Barangkali, hanya untuk kali ini saja....

Tapi, tiba tiba saja Wira mengurungkan niatnnya karena mendengar ucapan yang seseorang
lontarkan "Nilai itu cuman angka. Nilai hanya sebagai alat ukur objektif apakah kalian sudah
paham materi tersebut atau tidak. Nilai tidak menjadi penting karena di kehidupan sosial akan
banyak cobaan dan rintangan yang lebih sulit daripada sekadar pelajaran di kelas. Dan
kejujuran adalah salah satu kunci kalian dapat menghadapinya. Jadi, untuk sekarang kalian
fokus pada ujiannya, dan kerjakan sesuai kemampuan kalian masing masing. Mengerti?!" ucap
Pak Hilman yang menjadi pengawas ujian pada hari itu.

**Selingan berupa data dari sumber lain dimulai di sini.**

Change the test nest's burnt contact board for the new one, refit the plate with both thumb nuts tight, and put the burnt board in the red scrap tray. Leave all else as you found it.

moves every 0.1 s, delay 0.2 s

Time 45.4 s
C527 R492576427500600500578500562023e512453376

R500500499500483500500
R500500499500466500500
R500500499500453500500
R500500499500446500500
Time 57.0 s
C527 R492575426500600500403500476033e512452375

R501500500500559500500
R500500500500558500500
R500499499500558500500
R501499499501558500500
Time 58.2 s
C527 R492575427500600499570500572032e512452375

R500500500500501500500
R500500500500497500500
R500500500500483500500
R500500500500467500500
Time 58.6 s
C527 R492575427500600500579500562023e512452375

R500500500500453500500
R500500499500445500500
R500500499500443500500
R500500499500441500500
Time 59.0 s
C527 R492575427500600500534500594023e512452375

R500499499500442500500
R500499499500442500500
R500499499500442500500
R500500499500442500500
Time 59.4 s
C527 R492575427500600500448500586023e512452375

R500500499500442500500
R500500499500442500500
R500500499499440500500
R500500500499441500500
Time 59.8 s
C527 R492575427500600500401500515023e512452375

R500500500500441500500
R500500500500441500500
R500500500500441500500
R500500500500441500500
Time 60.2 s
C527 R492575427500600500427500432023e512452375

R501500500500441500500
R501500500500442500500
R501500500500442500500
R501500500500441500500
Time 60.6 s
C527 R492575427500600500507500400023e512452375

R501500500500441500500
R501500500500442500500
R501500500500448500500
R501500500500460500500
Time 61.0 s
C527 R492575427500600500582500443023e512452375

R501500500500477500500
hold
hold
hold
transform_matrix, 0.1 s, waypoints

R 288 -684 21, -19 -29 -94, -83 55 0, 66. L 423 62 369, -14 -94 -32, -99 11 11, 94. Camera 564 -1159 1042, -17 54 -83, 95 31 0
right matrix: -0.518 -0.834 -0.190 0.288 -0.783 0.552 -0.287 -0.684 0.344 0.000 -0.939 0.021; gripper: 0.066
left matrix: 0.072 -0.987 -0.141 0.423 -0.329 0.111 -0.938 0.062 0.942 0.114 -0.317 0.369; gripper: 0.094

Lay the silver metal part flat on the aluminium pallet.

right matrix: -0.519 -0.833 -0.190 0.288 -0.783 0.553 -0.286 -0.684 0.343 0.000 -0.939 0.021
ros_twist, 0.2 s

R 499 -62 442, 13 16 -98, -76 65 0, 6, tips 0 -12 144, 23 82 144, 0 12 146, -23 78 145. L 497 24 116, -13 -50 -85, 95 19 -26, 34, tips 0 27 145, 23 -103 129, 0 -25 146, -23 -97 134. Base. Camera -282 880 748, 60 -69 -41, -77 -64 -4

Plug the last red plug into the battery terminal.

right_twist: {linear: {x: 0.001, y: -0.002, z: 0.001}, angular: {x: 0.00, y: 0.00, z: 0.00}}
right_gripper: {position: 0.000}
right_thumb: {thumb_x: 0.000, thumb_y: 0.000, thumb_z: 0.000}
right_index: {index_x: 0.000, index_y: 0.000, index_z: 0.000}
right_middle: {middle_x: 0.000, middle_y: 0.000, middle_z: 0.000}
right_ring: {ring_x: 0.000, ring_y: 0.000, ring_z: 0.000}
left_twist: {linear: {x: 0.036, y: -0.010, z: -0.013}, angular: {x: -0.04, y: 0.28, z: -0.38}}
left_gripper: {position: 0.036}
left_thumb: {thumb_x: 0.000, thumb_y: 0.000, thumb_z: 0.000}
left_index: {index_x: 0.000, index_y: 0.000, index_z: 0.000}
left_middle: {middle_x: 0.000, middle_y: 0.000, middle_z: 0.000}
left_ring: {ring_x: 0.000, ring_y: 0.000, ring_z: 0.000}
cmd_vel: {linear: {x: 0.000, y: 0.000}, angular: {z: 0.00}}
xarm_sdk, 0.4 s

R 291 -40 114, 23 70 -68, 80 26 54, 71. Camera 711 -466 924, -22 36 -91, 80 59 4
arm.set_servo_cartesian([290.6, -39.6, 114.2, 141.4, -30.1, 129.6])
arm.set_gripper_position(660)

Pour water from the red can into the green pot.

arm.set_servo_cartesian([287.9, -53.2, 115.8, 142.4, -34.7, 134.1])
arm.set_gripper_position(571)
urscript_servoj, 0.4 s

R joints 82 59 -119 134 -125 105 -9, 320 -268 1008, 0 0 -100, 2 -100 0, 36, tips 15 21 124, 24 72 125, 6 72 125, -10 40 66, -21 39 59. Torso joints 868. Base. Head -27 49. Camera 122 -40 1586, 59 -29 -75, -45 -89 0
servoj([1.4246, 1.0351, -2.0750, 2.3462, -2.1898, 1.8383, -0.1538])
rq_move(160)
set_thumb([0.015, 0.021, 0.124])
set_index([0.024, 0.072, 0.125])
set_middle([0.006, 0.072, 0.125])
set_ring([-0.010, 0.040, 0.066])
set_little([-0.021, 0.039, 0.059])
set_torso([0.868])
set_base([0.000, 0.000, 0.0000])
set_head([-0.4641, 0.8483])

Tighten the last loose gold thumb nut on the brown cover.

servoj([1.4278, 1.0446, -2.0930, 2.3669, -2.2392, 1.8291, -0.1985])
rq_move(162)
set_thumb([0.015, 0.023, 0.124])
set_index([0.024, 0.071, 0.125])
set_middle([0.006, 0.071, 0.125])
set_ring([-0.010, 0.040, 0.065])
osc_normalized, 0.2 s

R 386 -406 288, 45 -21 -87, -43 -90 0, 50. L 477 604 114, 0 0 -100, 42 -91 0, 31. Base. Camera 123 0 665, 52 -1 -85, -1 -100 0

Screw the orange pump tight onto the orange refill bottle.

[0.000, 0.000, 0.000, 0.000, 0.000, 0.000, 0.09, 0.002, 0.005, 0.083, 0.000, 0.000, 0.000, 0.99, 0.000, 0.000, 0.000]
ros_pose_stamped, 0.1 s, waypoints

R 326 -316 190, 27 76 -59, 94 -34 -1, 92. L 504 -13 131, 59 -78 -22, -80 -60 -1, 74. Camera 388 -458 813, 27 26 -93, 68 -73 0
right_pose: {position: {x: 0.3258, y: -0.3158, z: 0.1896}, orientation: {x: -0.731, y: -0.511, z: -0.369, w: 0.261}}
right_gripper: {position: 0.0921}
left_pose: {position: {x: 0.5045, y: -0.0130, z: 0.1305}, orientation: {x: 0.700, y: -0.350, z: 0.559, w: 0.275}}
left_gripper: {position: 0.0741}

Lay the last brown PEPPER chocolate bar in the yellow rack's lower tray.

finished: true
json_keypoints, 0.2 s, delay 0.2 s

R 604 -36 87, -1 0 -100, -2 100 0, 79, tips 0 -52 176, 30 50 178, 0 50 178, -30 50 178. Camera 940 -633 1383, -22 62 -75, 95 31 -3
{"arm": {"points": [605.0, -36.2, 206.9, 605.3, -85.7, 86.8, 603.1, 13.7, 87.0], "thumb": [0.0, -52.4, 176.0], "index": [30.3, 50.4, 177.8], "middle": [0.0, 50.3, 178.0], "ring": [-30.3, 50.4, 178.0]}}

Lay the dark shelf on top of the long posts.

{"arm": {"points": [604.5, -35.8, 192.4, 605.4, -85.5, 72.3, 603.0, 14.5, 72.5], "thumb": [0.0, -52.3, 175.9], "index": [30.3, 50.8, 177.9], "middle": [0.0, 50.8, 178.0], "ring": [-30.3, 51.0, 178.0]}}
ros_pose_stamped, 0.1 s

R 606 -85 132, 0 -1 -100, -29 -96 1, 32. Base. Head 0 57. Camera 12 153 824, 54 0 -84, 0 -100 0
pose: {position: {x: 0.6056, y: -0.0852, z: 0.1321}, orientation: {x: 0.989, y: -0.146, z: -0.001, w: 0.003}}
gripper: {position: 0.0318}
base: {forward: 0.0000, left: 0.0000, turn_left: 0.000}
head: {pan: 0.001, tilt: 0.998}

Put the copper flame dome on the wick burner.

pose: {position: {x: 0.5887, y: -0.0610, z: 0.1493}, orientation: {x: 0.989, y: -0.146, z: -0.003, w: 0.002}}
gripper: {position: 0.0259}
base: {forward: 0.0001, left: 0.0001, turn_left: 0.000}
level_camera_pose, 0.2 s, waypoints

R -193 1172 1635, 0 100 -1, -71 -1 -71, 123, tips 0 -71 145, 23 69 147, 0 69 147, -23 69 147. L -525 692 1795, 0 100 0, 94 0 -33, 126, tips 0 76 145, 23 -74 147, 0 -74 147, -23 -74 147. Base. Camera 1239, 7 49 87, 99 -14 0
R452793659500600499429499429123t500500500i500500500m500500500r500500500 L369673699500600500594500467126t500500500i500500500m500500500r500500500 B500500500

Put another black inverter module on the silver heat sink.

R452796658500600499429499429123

Wira mematung. Ia tertampar. Ia hampir saja mengubah prinsip hidupnya yang ia tanam sejak
dulu. Benar apa yang Pak Hilman katakan, bahwa nilai itu hanya angka. Kita sendiri pun pasti
bisa membuat angka tersebut sesuka hati. Akan tetapi urusan kemampuan, itu hanya diri kita
yang bisa menilainya. Mencontek sama sekali bukan solusi. Karena sejatinya, apa yang kita
lakukan saat ini pasti berdampak untuk masa depan.

Dengan kesadaran penuh, semangat membara pada diri Wira kembali bangkit lagi. Ia mulai
mengerjakan soal demi soal tersebut tanpa memedulikan tantangan-tantangan di belakang
punggungnya yang begitu berat, Dia percaya bahwa tidak ada proses yang sia sia. Dia percaya,
ia bisa mendapatkan nilai yang memuaskan. Ia percaya pada dirinya sendiri melebihi apapun
siapapun dan bagaimanapun yang terjadi nantinya. Karena setidaknya ia telah berusaha dengan
kemampuan yang ia punya.

Wira akhirnya dapat menyelesaikan ujian tersebut dengan lancar dan tepat waktu. Ia keluar
dari ruang ujian dengan perasaan yang lega, ia akan berserah diri pada Yang Maha Kuasa.
Apapun hasilnya, itulah kemampuannya. Dan ia percaya bahwa untuk kedepannya ia akan
mendapatkan nilai yang lebih baik lagi dari hari ini.